Use one space per end user (or per agent) to keep memories isolated.
curl
# Add a memory
curl -s http://localhost:7437/v1/memories \
-H 'Content-Type: application/json' \
-d '{"content": "User prefers concise answers and works in UTC+5:30.", "space": "user-42"}'
# Search (scored chunks + facts)
curl -s http://localhost:7437/v1/search \
-H 'Content-Type: application/json' \
-d '{"query": "user preferences", "space": "user-42"}'
# Ready-to-inject context block
curl -s http://localhost:7437/v1/search \
-H 'Content-Type: application/json' \
-d '{"query": "user preferences", "space": "user-42", "mode": "context", "max_tokens": 1000}'
# All active facts grouped by predicate
curl -s 'http://localhost:7437/v1/profile?space=user-42'
Python (requests)
import requests
GM = "http://localhost:7437"
SPACE = "user-42"
# headers={"Authorization": "Bearer gm_..."} when GM_API_KEYS is set
session = requests.Session()
def remember(content: str) -> str:
r = session.post(f"{GM}/v1/memories", json={"content": content, "space": SPACE})
r.raise_for_status()
return r.json()["id"] # 202: ingestion continues in the background
def memory_context(query: str, max_tokens: int = 1000) -> str:
r = session.post(f"{GM}/v1/search", json={
"query": query, "space": SPACE, "mode": "context", "max_tokens": max_tokens,
})
r.raise_for_status()
return r.json()["context"]
def profile() -> dict:
r = session.get(f"{GM}/v1/profile", params={"space": SPACE})
r.raise_for_status()
return r.json()["facts"]
# Before each LLM call:
context = memory_context(user_message)
system_prompt = f"You have these memories about the user:\n{context}"
# ... call your model with system_prompt ...
# After the turn, store anything durable:
remember("User's name is Priya; she is building a Flutter app.")
TypeScript (fetch)
const GM = "http://localhost:7437";
const SPACE = "user-42";
// Add { Authorization: "Bearer gm_..." } to headers when GM_API_KEYS is set.

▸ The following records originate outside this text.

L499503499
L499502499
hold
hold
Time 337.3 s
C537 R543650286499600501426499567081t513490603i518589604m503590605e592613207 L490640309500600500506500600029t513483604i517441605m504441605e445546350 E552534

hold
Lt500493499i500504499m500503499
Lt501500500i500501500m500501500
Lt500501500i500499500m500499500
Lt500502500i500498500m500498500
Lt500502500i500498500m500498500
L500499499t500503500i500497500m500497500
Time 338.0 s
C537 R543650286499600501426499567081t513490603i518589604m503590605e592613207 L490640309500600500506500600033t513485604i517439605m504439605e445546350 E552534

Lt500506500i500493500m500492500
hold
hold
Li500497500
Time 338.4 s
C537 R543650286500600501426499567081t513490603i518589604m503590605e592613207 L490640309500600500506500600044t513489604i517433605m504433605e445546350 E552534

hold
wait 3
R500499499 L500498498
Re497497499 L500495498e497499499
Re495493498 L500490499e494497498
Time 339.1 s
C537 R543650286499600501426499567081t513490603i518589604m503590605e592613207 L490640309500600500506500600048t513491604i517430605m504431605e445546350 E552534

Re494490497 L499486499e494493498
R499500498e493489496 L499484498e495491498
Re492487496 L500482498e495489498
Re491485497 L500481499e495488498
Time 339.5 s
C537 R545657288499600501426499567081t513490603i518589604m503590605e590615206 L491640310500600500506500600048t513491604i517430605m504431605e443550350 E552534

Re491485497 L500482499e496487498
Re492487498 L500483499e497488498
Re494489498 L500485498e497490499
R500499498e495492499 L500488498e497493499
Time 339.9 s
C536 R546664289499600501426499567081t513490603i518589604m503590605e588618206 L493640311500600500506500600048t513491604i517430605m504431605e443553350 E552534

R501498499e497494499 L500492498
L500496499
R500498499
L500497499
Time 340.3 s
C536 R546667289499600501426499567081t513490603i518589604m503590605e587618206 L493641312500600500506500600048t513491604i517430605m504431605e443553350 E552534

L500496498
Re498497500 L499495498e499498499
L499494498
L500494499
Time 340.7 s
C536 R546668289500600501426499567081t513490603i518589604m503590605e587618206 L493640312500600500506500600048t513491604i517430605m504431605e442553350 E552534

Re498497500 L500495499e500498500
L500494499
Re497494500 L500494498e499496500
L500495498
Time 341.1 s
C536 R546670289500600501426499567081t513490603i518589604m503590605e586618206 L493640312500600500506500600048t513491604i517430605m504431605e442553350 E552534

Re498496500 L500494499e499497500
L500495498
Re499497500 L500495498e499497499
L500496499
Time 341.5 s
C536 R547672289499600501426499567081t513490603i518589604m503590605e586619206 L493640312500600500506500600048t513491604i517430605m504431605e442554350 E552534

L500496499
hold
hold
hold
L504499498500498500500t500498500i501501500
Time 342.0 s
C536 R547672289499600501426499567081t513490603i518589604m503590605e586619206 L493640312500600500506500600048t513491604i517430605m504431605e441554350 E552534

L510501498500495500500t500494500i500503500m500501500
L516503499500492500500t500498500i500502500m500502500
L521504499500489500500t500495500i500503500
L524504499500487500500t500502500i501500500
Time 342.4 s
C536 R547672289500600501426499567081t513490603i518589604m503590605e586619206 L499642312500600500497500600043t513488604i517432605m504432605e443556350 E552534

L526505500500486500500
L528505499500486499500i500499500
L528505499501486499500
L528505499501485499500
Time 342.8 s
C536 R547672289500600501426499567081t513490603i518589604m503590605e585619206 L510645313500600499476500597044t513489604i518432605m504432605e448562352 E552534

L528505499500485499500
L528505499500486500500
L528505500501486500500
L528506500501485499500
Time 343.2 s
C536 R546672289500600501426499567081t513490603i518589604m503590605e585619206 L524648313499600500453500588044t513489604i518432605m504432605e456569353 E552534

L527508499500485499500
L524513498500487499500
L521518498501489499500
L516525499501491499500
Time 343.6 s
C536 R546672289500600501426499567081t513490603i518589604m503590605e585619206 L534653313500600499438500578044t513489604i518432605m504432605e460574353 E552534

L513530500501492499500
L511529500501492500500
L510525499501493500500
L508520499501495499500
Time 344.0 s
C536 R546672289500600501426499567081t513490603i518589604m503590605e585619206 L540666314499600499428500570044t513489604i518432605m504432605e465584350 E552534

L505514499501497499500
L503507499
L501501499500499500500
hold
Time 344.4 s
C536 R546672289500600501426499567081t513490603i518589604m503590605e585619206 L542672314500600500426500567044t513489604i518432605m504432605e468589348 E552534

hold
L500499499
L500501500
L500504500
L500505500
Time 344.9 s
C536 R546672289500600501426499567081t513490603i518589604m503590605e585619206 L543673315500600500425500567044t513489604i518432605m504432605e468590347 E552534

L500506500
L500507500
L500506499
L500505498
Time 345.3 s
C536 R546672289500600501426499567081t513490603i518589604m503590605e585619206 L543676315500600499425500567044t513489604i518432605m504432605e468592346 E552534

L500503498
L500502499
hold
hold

async function remember(content: string): Promise<string> {
const res = await fetch(`${GM}/v1/memories`, {
method: "POST",
headers: { "Content-Type": "application/json" },
body: JSON.stringify({ content, space: SPACE }),
});
if (!res.ok) throw new Error(`remember failed: ${res.status}`);
const { id } = await res.json();
return id;
}
async function memoryContext(query: string, maxTokens = 1000): Promise<string> {
const res = await fetch(`${GM}/v1/search`, {
method: "POST",
headers: { "Content-Type": "application/json" },
body: JSON.stringify({ query, space: SPACE, mode: "context", max_tokens: maxTokens }),
});
if (!res.ok) throw new Error(`search failed: ${res.status}`);
const { context } = await res.json();
return context;
}
async function memoryProfile(): Promise<Record<string, unknown>> {
const res = await fetch(`${GM}/v1/profile?space=${SPACE}`);
if (!res.ok) throw new Error(`profile failed: ${res.status}`);
const { facts } = await res.json();
return facts;
}
// Inject memoryContext(userMessage) into your system prompt before each call,
// and remember(...) durable details after each turn.
Generated clients
The server publishes its OpenAPI spec — generated from the same code that serves it — at:
GET /v1/openapi.json
Point any OpenAPI client generator at it to get a typed client for your language. The full HTTP surface (memories CRUD, search, facts, profile, spaces, stats, health) is in the spec.
Tips
- Adds are asynchronous (
202): a memory becomes searchable a moment after the call returns, once it has been chunked and embedded. Don't add and immediately search the same content in a tight loop. - Facts need an LLM: configure
GM_LLM(Ollama or any OpenAI-compatible API) to get distilled subject/predicate/object facts and the/v1/profileview. Without one, storage and hybrid search still work fully. - Official TypeScript and Python SDKs generated from the OpenAPI spec are planned for v0.2; until then the snippets above are the whole integration.